Redesign and optimize an existing app to implement a highly scalable backend architecture.
- Node v.10.15.3 https://nodejs.org/en/
- Nginx v.1.15.10 https://www.nginx.com/
- Redis v.5.0.4 https://redis.io/r
- Docker v.18.09.2 https://www.docker.com/
- AWS ec2 https://aws.amazon.com/ec2/
- MongoDB v.4.0.3 https://www.mongodb.com/
- PostSQL v.11.2 https://www.postgresql.org/
All necessary dependencies are stored in package.json.
To install all dependencies:
npm install
To run the client:
npm run react-dev
To run the server :
npm run server-dev
-
The goal of this project was to handle the throughput of 500 RPS and at a latency of less than 2000ms.
-
Through the steps that I took in the final and the optimizations that I made, I achieved a final metric of 1.2k RPS throughput at a 42ms latency.
-
The key factor guiding all of my big decisions in this project was the use case of my component. Thinking about the add-to-cart component, transactional integrity, and immediate consistency of data is of the highest importance, meaning if a user decides to buy, let’s say 10 of the same products, but there are only 9 items available and that is reflected in the database, the user should be notified of the limit.
-
With that in mind, I generated 40 million records to emulate production level data sets.

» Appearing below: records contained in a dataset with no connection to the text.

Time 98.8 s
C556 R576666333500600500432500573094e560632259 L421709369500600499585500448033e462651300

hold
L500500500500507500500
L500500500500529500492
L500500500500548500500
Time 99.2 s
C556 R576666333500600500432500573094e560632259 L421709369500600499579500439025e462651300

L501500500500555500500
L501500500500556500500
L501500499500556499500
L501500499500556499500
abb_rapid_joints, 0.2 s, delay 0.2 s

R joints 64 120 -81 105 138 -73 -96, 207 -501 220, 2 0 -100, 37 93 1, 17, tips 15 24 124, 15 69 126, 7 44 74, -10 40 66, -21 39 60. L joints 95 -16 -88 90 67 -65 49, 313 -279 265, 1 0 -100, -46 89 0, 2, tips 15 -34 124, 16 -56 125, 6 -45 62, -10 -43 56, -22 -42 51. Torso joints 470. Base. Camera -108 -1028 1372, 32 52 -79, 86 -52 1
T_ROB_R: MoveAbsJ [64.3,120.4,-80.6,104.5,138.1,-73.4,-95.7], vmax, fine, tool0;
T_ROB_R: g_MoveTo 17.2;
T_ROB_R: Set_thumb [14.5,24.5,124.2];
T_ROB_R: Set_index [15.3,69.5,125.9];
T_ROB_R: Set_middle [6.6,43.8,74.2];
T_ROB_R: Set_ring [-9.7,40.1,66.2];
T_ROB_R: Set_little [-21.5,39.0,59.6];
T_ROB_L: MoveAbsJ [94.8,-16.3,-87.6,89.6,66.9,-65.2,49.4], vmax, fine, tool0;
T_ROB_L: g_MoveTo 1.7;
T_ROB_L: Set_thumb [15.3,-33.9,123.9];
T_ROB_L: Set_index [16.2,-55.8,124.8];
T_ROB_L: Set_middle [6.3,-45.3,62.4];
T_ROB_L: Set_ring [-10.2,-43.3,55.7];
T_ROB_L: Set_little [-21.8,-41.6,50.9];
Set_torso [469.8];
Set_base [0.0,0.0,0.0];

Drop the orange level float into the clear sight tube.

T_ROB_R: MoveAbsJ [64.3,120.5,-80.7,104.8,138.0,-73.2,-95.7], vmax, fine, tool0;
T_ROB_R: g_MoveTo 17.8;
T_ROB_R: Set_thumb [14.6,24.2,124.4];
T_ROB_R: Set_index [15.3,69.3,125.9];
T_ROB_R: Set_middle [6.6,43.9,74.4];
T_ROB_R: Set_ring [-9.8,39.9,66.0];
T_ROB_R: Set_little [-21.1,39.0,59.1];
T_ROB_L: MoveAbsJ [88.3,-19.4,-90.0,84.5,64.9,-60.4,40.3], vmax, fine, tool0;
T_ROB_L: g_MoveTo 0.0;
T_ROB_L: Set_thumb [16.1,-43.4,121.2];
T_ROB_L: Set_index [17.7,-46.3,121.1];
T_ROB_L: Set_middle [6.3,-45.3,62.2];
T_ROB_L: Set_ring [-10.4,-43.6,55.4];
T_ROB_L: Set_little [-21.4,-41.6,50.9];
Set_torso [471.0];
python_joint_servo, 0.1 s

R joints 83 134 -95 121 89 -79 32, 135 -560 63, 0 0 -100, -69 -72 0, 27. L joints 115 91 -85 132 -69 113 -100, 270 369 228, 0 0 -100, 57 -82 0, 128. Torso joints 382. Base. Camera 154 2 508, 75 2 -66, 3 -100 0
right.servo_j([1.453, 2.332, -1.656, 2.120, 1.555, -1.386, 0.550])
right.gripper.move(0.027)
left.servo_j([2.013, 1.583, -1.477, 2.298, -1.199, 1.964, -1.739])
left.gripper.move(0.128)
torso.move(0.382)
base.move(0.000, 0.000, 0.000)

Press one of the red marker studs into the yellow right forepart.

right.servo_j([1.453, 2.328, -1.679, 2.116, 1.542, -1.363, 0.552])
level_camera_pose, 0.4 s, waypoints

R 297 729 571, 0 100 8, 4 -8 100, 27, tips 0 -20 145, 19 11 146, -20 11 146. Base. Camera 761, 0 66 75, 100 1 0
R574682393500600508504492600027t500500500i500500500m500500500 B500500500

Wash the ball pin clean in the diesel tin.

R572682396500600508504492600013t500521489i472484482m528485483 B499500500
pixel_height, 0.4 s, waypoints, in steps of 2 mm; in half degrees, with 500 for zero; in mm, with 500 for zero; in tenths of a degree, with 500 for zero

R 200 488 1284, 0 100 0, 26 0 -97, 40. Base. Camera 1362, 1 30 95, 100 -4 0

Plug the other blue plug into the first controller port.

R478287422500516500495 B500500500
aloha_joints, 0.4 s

----------**3 big decisions**---------
-
Deciding which DBMS to go with: The very first step I took in the project was deciding which DBMS to go with. After seeding 40 million data records to mimic real life example, I've decided to compare MongoDB with PostgreSQL on reads and writes. MongoDB had a better reads time than PostgreSQL. PostgreSQL outperformed MongoDB at writes. Apparently, there's this trade-off here where MongoDB is faster at reads but PostgreSQL is a lot faster at writes. To make my decision, I referred back to my components use case; users are browsing far more than they are writing or replying. So I came to a conclusion to prioritize the performance of a read and go with MongoDB.
-
Horizontally Scaling: After dockerizing my app using Docker and deploying my containers to my AWS ec2 instance, I stress tested my app using loader.io. It was breaking at ~190RPS. At this phase, I identified that a potential bottleneck for me was the fact that I only had one server. It was apparent that one server was handling all the stress of these load tests where thousands of requests are happening. So I decided to explore this by** horizontally scaling** using Nginx. I used the default round-robin load balancing settings and setup 3 instances. After doing more load tests, an interesting observation was made where implementing Nginx definitely allows more requests to be handled, but there was a diminishing marginal benefit for using Nginx. The throughput performance decreased by 10%.
-
Caching: Identified that my bottleneck now is the database. I explored the option of using Redis caching method. I dockerized Redis and deployed to each instance and optimized throughput performance by 300%.